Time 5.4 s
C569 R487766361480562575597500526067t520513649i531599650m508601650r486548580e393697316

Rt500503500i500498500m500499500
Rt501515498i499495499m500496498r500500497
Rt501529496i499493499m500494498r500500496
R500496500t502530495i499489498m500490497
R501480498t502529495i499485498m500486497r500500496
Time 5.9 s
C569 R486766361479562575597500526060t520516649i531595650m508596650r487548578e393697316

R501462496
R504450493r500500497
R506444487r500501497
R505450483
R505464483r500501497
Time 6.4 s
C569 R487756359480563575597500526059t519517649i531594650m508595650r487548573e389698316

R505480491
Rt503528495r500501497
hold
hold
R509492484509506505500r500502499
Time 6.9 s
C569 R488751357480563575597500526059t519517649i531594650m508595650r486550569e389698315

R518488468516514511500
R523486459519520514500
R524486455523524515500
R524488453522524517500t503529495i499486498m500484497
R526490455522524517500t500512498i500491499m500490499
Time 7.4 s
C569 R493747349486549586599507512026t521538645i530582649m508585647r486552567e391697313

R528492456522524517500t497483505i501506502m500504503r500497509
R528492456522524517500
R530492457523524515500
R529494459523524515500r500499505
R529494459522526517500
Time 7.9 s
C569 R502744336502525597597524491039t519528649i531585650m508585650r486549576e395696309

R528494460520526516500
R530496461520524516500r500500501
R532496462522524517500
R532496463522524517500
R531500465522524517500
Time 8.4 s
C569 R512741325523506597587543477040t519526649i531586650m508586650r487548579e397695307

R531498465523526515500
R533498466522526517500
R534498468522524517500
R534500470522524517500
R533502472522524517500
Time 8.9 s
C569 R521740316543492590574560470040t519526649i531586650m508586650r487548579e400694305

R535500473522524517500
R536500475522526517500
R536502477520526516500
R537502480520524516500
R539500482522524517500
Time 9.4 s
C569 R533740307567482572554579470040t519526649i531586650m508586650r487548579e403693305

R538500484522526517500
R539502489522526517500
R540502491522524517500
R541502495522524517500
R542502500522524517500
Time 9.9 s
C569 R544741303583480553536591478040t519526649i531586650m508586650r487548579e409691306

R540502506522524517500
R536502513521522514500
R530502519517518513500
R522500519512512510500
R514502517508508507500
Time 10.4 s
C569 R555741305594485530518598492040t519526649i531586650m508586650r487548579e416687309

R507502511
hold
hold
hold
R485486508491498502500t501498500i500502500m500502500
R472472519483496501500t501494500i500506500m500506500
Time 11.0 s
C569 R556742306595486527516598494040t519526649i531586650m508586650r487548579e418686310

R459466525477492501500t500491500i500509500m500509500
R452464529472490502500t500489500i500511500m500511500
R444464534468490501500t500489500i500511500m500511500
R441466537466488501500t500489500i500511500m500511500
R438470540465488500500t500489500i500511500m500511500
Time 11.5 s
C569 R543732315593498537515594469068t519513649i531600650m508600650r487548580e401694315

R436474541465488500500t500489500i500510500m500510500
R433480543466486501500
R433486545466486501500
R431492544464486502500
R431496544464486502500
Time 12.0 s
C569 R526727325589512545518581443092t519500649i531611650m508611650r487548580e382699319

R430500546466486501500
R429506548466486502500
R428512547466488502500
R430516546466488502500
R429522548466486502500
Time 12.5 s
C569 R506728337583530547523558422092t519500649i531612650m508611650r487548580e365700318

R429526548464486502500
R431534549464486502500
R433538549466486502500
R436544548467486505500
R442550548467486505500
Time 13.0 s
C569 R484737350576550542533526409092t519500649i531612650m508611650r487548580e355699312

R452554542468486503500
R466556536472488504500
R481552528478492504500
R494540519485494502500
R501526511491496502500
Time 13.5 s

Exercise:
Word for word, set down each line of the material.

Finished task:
Time 5.4 s
C569 R487766361480562575597500526067t520513649i531599650m508601650r486548580e393697316

Rt500503500i500498500m500499500
Rt501515498i499495499m500496498r500500497
Rt501529496i499493499m500494498r500500496
R500496500t502530495i499489498m500490497
R501480498t502529495i499485498m500486497r500500496
Time 5.9 s
C569 R486766361479562575597500526060t520516649i531595650m508596650r487548578e393697316

R501462496
R504450493r500500497
R506444487r500501497
R505450483
R505464483r500501497
Time 6.4 s
C569 R487756359480563575597500526059t519517649i531594650m508595650r487548573e389698316

R505480491
Rt503528495r500501497
hold
hold
R509492484509506505500r500502499
Time 6.9 s
C569 R488751357480563575597500526059t519517649i531594650m508595650r486550569e389698315

R518488468516514511500
R523486459519520514500
R524486455523524515500
R524488453522524517500t503529495i499486498m500484497
R526490455522524517500t500512498i500491499m500490499
Time 7.4 s
C569 R493747349486549586599507512026t521538645i530582649m508585647r486552567e391697313

R528492456522524517500t497483505i501506502m500504503r500497509
R528492456522524517500
R530492457523524515500
R529494459523524515500r500499505
R529494459522526517500
Time 7.9 s
C569 R502744336502525597597524491039t519528649i531585650m508585650r486549576e395696309

R528494460520526516500
R530496461520524516500r500500501
R532496462522524517500
R532496463522524517500
R531500465522524517500
Time 8.4 s
C569 R512741325523506597587543477040t519526649i531586650m508586650r487548579e397695307

R531498465523526515500
R533498466522526517500
R534498468522524517500
R534500470522524517500
R533502472522524517500
Time 8.9 s
C569 R521740316543492590574560470040t519526649i531586650m508586650r487548579e400694305

R535500473522524517500
R536500475522526517500
R536502477520526516500
R537502480520524516500
R539500482522524517500
Time 9.4 s
C569 R533740307567482572554579470040t519526649i531586650m508586650r487548579e403693305

R538500484522526517500
R539502489522526517500
R540502491522524517500
R541502495522524517500
R542502500522524517500
Time 9.9 s
C569 R544741303583480553536591478040t519526649i531586650m508586650r487548579e409691306

R540502506522524517500
R536502513521522514500
R530502519517518513500
R522500519512512510500
R514502517508508507500
Time 10.4 s
C569 R555741305594485530518598492040t519526649i531586650m508586650r487548579e416687309

R507502511
hold
hold
hold
R485486508491498502500t501498500i500502500m500502500
R472472519483496501500t501494500i500506500m500506500
Time 11.0 s
C569 R556742306595486527516598494040t519526649i531586650m508586650r487548579e418686310

R459466525477492501500t500491500i500509500m500509500
R452464529472490502500t500489500i500511500m500511500
R444464534468490501500t500489500i500511500m500511500
R441466537466488501500t500489500i500511500m500511500
R438470540465488500500t500489500i500511500m500511500
Time 11.5 s
C569 R543732315593498537515594469068t519513649i531600650m508600650r487548580e401694315

R436474541465488500500t500489500i500510500m500510500
R433480543466486501500
R433486545466486501500
R431492544464486502500
R431496544464486502500
Time 12.0 s
C569 R526727325589512545518581443092t519500649i531611650m508611650r487548580e382699319

R430500546466486501500
R429506548466486502500
R428512547466488502500
R430516546466488502500
R429522548466486502500
Time 12.5 s
C569 R506728337583530547523558422092t519500649i531612650m508611650r487548580e365700318

R429526548464486502500
R431534549464486502500
R433538549466486502500
R436544548467486505500
R442550548467486505500
Time 13.0 s
C569 R484737350576550542533526409092t519500649i531612650m508611650r487548580e355699312

R452554542468486503500
R466556536472488504500
R481552528478492504500
R494540519485494502500
R501526511491496502500
Time 13.5 s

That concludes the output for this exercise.